CCJ tracks rape and other forms of sexual assault in the same category, which did not report any significant change in 2025 from the previous year.

It’s difficult to pinpoint a single reason for the decline in crime over the past few years, but members of the Trump administration often tout President Trump’s aggressive approach to crime and immigration. His supporters also point to his tough rhetoric as a deterrent to would-be criminals.

FBI Director Kash Patel responded to coverage last month of the 2025 CCJ report, suggesting Trump and “the historic results of this FBI” deserve credit for the historic drop in homicides.

“Nearly 200% more arrests.  Violent gangs crushed. Fugitives hunted down,” Patel wrote in a post on the social platform X in late January. “Media gymnastics can’t hide the reality that this administration brought law and order back, and Americans are safer because of it.”

Many experts, however, say the primary driver of plummeting crime rates is the sharp increase in crime in 2020 and 2021. 

“The number one reason why crime is falling now is because it was sort of artificially high because of covid. Covid had all kinds of consequences that led to there being more violence,” Roman said. 

He also suggested that funding for states and local governments from the American Rescue Plan Act (ARPA) helped communities recover from steep losses in the pandemic — including by funding teachers roles, counselors and more police officers in communities. 

While specific programs in local communities might have been effective at reducing crime, Roman noted that the drop in crime is a national trend that must have a broader explanation.
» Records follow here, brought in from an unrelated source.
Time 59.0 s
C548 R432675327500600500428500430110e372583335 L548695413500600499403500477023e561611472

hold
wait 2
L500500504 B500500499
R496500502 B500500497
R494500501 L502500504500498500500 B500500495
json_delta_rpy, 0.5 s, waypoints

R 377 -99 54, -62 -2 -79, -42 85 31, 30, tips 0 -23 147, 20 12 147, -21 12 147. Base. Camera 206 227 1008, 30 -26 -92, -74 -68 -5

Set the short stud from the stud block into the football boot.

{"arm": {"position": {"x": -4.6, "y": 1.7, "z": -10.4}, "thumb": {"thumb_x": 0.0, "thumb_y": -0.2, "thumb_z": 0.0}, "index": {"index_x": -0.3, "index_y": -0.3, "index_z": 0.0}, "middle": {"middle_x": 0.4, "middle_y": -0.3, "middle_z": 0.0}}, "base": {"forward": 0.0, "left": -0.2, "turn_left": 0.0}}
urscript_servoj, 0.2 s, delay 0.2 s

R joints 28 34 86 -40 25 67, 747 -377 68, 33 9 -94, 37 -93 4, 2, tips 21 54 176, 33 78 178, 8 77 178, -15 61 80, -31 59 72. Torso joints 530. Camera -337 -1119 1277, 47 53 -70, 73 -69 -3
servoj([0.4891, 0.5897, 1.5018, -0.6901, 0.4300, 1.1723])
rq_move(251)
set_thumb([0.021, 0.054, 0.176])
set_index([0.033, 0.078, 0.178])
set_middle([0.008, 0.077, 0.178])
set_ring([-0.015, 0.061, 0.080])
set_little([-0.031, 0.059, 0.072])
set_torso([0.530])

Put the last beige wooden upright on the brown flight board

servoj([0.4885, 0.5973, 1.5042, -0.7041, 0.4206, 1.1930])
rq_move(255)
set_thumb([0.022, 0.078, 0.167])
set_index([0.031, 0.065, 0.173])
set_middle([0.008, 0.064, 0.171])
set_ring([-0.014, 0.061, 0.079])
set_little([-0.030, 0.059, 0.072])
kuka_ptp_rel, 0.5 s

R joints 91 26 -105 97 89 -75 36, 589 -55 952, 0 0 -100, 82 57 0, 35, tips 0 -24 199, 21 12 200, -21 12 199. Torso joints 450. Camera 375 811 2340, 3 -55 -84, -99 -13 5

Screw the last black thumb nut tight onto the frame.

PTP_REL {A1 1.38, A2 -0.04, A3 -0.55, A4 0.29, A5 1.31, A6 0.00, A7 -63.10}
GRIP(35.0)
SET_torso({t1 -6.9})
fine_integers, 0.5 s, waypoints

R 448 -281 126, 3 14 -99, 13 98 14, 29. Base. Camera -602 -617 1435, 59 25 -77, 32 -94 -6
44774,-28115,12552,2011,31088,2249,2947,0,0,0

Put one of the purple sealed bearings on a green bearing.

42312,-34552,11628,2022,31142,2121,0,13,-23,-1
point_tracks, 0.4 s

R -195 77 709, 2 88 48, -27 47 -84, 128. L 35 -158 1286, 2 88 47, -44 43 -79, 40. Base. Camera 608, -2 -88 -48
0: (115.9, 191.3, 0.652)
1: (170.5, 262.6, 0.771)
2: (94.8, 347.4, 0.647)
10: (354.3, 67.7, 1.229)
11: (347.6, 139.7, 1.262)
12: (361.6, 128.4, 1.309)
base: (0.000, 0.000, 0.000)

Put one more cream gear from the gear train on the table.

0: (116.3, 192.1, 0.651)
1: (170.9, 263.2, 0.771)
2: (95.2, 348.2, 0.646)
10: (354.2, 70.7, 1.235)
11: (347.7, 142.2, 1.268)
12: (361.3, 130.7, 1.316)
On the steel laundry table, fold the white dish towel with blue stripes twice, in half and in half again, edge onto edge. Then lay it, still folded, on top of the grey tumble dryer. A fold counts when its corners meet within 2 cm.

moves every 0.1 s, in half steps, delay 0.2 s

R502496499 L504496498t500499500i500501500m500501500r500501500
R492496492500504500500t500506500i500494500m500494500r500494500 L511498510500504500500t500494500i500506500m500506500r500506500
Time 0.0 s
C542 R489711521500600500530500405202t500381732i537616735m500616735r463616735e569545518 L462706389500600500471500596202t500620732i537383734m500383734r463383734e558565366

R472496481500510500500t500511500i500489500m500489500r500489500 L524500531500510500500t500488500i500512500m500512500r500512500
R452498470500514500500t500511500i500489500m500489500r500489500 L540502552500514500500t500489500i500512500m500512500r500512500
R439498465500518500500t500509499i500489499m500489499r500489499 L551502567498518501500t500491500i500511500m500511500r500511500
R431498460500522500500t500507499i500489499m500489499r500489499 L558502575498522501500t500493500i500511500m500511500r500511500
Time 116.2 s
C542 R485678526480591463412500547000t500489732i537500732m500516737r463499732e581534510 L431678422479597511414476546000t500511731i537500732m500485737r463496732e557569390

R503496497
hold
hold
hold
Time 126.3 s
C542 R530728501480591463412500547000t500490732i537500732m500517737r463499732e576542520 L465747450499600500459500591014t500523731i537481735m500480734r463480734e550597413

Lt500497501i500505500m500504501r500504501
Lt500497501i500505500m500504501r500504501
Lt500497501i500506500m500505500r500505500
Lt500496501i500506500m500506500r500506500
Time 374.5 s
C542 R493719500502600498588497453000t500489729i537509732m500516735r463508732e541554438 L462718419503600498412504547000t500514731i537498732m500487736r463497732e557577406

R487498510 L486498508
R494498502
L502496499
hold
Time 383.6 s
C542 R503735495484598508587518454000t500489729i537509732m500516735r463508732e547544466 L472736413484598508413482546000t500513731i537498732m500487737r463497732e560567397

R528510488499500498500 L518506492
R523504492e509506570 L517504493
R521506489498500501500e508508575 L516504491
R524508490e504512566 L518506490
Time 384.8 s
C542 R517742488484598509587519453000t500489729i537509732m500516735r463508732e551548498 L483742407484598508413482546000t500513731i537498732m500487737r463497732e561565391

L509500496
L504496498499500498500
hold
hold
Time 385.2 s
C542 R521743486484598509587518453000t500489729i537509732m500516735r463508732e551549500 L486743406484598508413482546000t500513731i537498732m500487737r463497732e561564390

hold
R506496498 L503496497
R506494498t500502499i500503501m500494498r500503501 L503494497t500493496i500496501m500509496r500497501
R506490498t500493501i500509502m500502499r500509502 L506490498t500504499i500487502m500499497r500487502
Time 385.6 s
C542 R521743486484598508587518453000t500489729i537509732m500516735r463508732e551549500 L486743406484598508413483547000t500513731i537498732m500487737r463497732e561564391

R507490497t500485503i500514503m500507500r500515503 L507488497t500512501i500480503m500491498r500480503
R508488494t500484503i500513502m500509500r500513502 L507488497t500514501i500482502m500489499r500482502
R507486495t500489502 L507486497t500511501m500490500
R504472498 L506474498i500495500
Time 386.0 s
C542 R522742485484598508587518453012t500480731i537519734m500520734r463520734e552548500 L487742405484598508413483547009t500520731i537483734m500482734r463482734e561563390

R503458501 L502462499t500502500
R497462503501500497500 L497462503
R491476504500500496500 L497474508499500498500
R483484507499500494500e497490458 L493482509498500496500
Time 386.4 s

“If you look at the top 25 biggest cities in the U.S., all but maybe one or two have seen big declines, and the ARPA money went everywhere. It didn’t go to specific programs. It wasn’t like, if you have this specific program, you get the money, and if you don’t have it, you don’t. Everybody got the money,” he said. “And that’s really the key clue to why it probably is those funds that explain the decline.”

Roman said the ARPA funding is the only explanation in recent years “that was universal.”

“Every other explanation that I hear is specific to one place or one program and doesn’t explain why crime and violence is declining massively everywhere,” he said.

Some point to the investments in community violence intervention programs as successful, but others say it’s difficult to prove the effectiveness of those programs and the evidence has been mixed in their results.

Emily Owens, a professor of criminology and economics at the University of California, Irvine, agreed that the national trend suggests a larger reason. 

“The consistency of the homicide decline, both across cities and over time, makes me inclined to think this has to do with larger social movements, temporarily disrupted by COVID-19 when the world turned upside down, than with any one particular thing one particular city might be doing,” Owens said in an analysis of the data.

White House spokesperson Abigail Jackson pushed back on suggestions that ARPA funding contributed to crime drop. The legislation, which included $350 billion for state and local governments, was signed by President Biden in 2021. 

“This is a claim so absurd that it would make even the most partisan Democrat flak blush. Joe Biden’s soft-on-crime policies made communities less safe,” Jackson said. 

“President Trump has secured the border, deported violent criminal illegals, and empowered law enforcement to do their jobs. Crime is dropping because of President Trump’s law and order policies. Any suggestion otherwise is simply not based in reality,” she continued.